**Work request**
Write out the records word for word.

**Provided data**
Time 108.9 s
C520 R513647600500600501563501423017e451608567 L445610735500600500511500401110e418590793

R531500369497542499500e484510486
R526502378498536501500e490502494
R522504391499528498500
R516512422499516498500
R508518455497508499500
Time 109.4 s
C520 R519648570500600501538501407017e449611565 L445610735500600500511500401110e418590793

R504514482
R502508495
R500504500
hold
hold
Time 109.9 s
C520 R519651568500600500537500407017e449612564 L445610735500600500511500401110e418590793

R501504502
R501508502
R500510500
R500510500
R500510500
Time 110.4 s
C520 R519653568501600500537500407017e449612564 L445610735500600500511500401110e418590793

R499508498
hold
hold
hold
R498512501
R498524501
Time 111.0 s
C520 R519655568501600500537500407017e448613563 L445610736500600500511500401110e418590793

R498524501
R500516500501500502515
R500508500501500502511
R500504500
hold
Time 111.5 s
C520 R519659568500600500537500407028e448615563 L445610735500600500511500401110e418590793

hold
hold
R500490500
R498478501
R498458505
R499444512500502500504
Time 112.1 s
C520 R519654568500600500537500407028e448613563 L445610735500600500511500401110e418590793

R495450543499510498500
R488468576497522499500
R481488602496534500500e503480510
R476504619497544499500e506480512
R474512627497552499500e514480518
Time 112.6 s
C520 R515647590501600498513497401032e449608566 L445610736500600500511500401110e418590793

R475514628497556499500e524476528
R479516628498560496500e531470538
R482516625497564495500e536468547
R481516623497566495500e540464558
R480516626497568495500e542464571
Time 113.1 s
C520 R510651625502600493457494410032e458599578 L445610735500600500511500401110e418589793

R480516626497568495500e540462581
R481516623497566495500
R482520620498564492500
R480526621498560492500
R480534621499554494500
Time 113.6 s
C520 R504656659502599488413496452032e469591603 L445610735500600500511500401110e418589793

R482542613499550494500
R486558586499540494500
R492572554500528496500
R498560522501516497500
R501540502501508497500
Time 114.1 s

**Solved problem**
Time 108.9 s
C520 R513647600500600501563501423017e451608567 L445610735500600500511500401110e418590793

R531500369497542499500e484510486
R526502378498536501500e490502494
R522504391499528498500
R516512422499516498500
R508518455497508499500
Time 109.4 s
C520 R519648570500600501538501407017e449611565 L445610735500600500511500401110e418590793

R504514482
R502508495
R500504500
hold
hold
Time 109.9 s
C520 R519651568500600500537500407017e449612564 L445610735500600500511500401110e418590793

R501504502
R501508502
R500510500
R500510500
R500510500
Time 110.4 s
C520 R519653568501600500537500407017e449612564 L445610735500600500511500401110e418590793

R499508498
hold
hold
hold
R498512501
R498524501
Time 111.0 s
C520 R519655568501600500537500407017e448613563 L445610736500600500511500401110e418590793

R498524501
R500516500501500502515
R500508500501500502511
R500504500
hold
Time 111.5 s
C520 R519659568500600500537500407028e448615563 L445610735500600500511500401110e418590793

hold
hold
R500490500
R498478501
R498458505
R499444512500502500504
Time 112.1 s
C520 R519654568500600500537500407028e448613563 L445610735500600500511500401110e418590793

R495450543499510498500
R488468576497522499500
R481488602496534500500e503480510
R476504619497544499500e506480512
R474512627497552499500e514480518
Time 112.6 s
C520 R515647590501600498513497401032e449608566 L445610736500600500511500401110e418590793

R475514628497556499500e524476528
R479516628498560496500e531470538
R482516625497564495500e536468547
R481516623497566495500e540464558
R480516626497568495500e542464571
Time 113.1 s
C520 R510651625502600493457494410032e458599578 L445610735500600500511500401110e418589793

R480516626497568495500e540462581
R481516623497566495500
R482520620498564492500
R480526621498560492500
R480534621499554494500
Time 113.6 s
C520 R504656659502599488413496452032e469591603 L445610735500600500511500401110e418589793

R482542613499550494500
R486558586499540494500
R492572554500528496500
R498560522501516497500
R501540502501508497500
Time 114.1 s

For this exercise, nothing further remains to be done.